Als Mesut Özil Anfang des Jahres zu Fenerbahçe stieß, schien das ein echter Coup zu sein. Das erste Halbjahr des Weltmeisters war dann auch aufgrund von Verletzungen und fehlender Spielpraxis eher ernüchternd. In der neuen Saison soll und muss der Edelfan nun allerdings eine prägende Rolle spielen.

Der Anfang der Vorbereitung war eher wieder schwach und die ersten Beobachter begannen bereits zu unken. In den letzten Spielen zeigte der mittlerweile 32-Jährige aber wieder nachdrücklich, warum er lange Zeit als einer der besten Zehner der Welt galt. Tolle Übersicht, gefährliche Pässe uns eine saubere Technik sorgten dafür, dass Fenerbahçe immer wieder aussichtsreich vor das gegnerische Tor kam. Diesen Özil wünschen sich die Verantwortlichen immer – und brauchen ihn auch. Für Vítor Pereiras System ist der gebürtige Gelsenkirchener eigentlich nicht prädestiniert. Die klassische Zehner-Position gibt es im Prinzip nicht und auch auf den offensiven Flügeln bevorzugt der Portugiese schnelle und abschlussstarke Akteure. Trotzdem – daran besteht kaum ein Zweifel – wird Özil gesetzt sein. Zu wertvoll ist der erklärte Fener-Anhänger auch für die Außendarstellung. "Seine" Nummer zehn bekam er nun ebenfalls zugesprochen (Mbwana Samatta wich dafür auf die weniger prestigeträchtige 15 aus) und sogar mit der Kapitänsbinde lief er zuletzt auf. Özil soll sich wohlfühlen und dann mit seiner Klasse und Erfahrung das Team tragen.

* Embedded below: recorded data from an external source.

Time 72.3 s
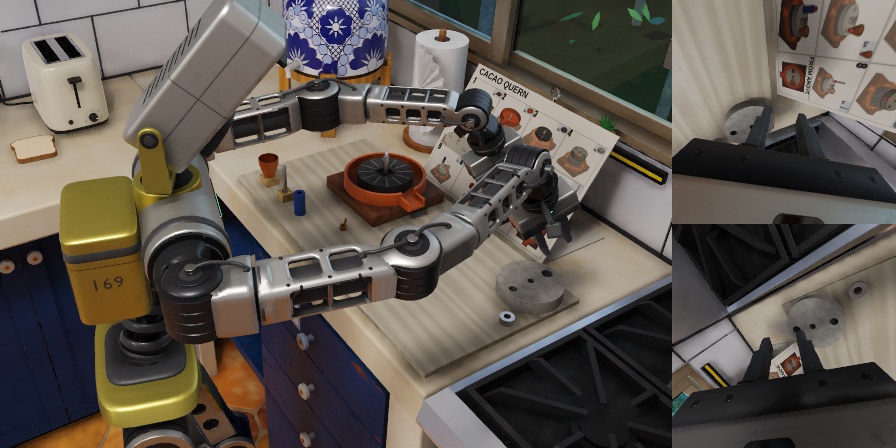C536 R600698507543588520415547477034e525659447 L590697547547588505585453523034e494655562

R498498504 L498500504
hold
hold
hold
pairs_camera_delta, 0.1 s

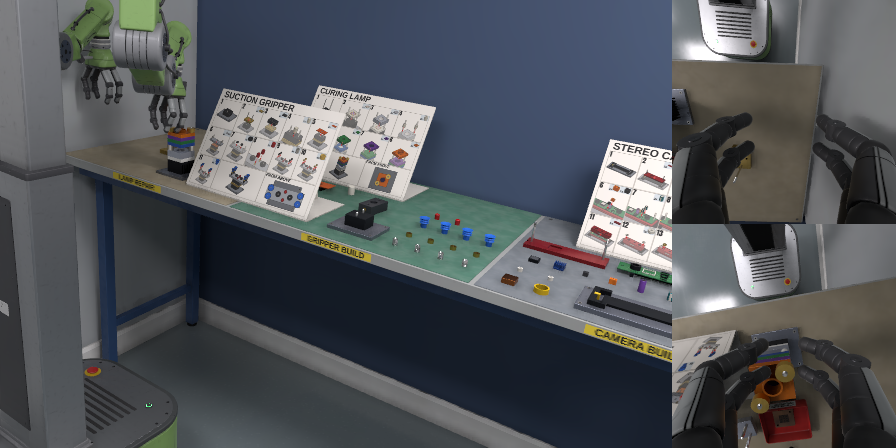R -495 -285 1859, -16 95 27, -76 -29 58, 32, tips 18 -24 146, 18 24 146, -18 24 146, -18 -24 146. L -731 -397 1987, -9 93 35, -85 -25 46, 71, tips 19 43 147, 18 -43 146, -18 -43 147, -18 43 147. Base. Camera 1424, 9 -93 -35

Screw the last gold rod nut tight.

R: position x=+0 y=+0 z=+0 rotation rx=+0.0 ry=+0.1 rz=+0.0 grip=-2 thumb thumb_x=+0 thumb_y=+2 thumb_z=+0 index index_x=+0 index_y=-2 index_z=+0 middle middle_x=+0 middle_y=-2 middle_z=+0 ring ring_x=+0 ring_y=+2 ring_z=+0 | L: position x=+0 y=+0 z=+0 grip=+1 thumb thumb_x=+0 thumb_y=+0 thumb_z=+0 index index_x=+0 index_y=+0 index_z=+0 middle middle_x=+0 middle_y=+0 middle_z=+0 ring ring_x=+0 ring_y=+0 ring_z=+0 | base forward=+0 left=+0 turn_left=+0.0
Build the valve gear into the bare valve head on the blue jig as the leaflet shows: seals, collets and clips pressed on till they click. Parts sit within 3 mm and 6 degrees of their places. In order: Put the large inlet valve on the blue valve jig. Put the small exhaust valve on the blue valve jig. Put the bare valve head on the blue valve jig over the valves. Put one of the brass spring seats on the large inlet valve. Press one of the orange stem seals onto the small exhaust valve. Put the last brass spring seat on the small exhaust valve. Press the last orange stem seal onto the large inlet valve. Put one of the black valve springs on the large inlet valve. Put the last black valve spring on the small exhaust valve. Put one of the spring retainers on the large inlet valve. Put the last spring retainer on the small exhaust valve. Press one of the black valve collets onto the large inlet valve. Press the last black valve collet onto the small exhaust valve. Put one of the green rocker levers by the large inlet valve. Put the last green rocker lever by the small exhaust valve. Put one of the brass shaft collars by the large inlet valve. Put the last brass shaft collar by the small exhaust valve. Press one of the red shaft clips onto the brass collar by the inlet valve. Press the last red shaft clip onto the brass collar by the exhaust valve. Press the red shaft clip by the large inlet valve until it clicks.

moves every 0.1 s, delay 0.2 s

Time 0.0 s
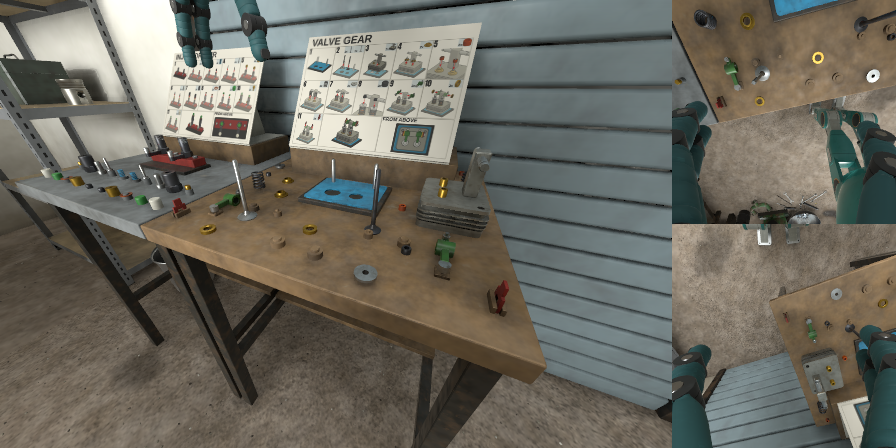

System wird für Özil angepasst

An guten Tagen hat der Regisseur fraglos das Zeug dazu, die Süper Lig auseinander zu nehmen. Die Frage wird sein, wie häufig Özil diese Topform erreichen wird. Sein Spiel ist zwar nicht sonderlich athletisch geprägt, die lange Auszeit bei Arsenal sowie kleinere und größere Verletzungen haben ihm allerdings trotzdem merklich zugesetzt. Nun allerdings muss er funktionieren. Das gilt sowieso für die Offensive. Selbst einem teuren türkischen Nationalspieler wie İrfan Can Kahveci droht die Bank, da Özil und Pelkas (der sich nun verletzt hat) auf den Außen gesetzt sind. In der Defensive hält sich Fenerbahçes Nummer zehn traditionell auffällig zurück, so dass der Rest des Teams sein fehlendes Pressing kompensieren muss. Das wird so lange gut gehen, wie die Traumpässe und Vorlagen kommen. Bleiben die aus, wird mal wieder das streitbare Genie auf dem Prüfstand stehen und die Kritiker kommen aus ihrer Deckung. Die kommende Saison wird zeigen, was Özil Fenerbahçe abseits von Prestige, Aufmerksamkeit und Trikotverkäufen bieten kann. Die letzten Spiele deuten jedenfalls an, dass der Weltmeister bereit ist, es allen Zweiflern noch einmal zu zeigen.